All junk, he thought. And then, Irene.
There were only two windows on this side of the trailer, the one down by the bedroom and the other inside the joy-shack by the trailer door. The curtains were pulled close in both. He peered through the thin slit in the curtains by the door but all he could see was a stub of nail pounded partway into a scratched plywood wall.
He rapped his knuckles against the window glass and then louder on the door, but there was no answer. If McAllister wasn’t there then he had to be down at the mill or at the store. There was nowhere else he would have gone on foot. Maybe he’d taken off with Ernie somewhere. Either way, Art was glad he was gone. He didn’t feel ready to start fighting him about seeing Irene.
The jay gave one last scream as he tried the trailer door, the handle turning with a wince, the metal door scraping against the white rust on the worn aluminum sill.

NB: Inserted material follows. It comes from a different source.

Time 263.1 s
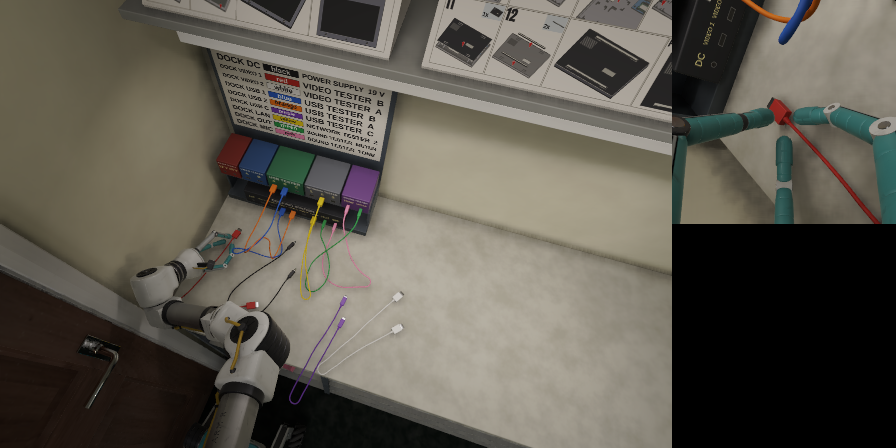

The knob felt cool in his palm as he pulled the door wider, a last thin squeak crying light. He sniffed and the sharp burn of vinegar and ammonia seared his nose and throat. It brought back the smell of wounds and outcries, field hospitals, wet rubber sheets in ragged tents, the chemical stink of war, the bodies and the graves. He leaned his head into the room and looked long down the narrow hall past the kitchen…no one.